For twenty years, at least, I’ve had the idea of writing a cycle of stories derived each, in turn, from one of the ten stories in the “Other Dimensions” anthology. They still loom so large in my imagination. Think of it as a tribute album. At this point, having written “The Crooked House,” I’ve finished exactly one of them. The second, my take on Lafferty’s “Narrow Valley,” is a messy draft of five or six pages. So, at the current rate, I’ll complete this project in 2036 or thereabouts. I’m sure my publishers are very excited at this reveal.
In your story, Mull, a college instructor in the field of environmental analysis, was studying the Los Angeles River—“the secret system of concrete channels” that runs through the city before the earthquakes. Why did you choose the river as his area of expertise?

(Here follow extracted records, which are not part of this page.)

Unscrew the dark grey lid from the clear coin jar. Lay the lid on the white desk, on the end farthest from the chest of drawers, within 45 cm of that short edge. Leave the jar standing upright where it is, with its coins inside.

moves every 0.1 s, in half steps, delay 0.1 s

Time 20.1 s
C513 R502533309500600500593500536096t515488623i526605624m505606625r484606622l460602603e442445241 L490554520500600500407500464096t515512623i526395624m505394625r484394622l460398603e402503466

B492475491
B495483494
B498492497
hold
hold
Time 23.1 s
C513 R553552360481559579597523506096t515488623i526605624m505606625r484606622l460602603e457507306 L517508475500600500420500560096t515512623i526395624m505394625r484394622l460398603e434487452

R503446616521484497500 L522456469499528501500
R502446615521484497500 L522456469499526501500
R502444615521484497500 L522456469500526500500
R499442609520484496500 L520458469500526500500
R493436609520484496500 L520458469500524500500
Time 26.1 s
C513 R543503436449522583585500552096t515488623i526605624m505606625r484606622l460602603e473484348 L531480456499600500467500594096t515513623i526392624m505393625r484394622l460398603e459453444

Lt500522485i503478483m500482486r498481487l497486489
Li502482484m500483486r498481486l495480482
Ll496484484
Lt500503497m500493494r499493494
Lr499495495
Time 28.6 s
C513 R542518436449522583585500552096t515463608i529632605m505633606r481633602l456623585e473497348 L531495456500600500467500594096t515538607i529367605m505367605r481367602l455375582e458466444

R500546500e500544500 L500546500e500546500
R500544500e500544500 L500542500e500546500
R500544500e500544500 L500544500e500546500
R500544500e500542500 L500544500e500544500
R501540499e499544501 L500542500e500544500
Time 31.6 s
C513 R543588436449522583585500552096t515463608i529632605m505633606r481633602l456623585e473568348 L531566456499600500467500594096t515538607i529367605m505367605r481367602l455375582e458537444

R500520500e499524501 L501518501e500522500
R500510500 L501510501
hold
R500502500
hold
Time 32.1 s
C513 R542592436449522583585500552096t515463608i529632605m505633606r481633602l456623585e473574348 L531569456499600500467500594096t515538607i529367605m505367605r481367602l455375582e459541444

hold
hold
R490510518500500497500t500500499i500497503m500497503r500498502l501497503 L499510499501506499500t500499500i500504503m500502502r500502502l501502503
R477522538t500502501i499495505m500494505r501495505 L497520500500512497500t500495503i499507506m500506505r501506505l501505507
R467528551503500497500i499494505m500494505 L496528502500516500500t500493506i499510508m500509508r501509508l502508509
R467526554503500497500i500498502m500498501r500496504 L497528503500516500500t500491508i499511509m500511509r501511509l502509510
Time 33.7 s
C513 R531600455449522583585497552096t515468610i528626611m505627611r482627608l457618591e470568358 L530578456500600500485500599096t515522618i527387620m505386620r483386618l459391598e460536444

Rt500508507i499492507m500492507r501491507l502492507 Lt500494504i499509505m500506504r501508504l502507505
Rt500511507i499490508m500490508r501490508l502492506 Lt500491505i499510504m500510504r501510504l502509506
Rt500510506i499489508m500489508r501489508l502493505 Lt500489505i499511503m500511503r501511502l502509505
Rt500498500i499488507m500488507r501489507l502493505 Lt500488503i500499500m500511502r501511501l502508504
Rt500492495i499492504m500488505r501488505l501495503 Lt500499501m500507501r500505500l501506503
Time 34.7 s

I have two friends here in Los Angeles whose work entered mine. One is the sculptor Charles Long, who for a while took up a studio on the concrete bank of the river, and even made sculptures based on the forms of the streaks of bird shit there. Learning about Charles’s contemplation of that “crap oasis” became part of the story. And another friend, James Becerra, teaches environmental architecture at Cal Poly Pomona, and his thinking about the city was for me an entry point into certain mysteries. But he’s a much more inspiring teacher, I think, than Mull.
One of Mull’s students, James Gutiérrez, is imprisoned in a nearby jail, Men’s Central. He had tried to kill the architect, blaming him for the entombment of his mother in the tesseract shelter. Mull goes in search of Gutiérrez’s mother, and starts obsessively trailing other residents in his quest. But in the crooked house, there’s a chance that the chaser may, in fact, become the chased. How significant is that sense of circularity to the story? In addition to Heinlein’s influence, did you ever think of M. C. Escher’s drawings?
Do I ever not think of Escher’s drawings? How I studied them, at approximately the same impressionable age that I was studying “Other Dimensions” and “The Twilight Zone” and René Magritte, and Jack Kirby’s collages of the Negative Zone, and album covers by Hipgnosis and Paul Wakefield. The title song of Supertramp’s “Crime of the Century,” for which Wakefield designed the album cover, reinforced my suspicion that, when you catch up to the criminal you’re following and rip the mask off, it’s always your own face you see there. Anyway, as this list of influences suggests, I’ve been trailing myself down the same corridors all these years, so why shouldn’t Mull be?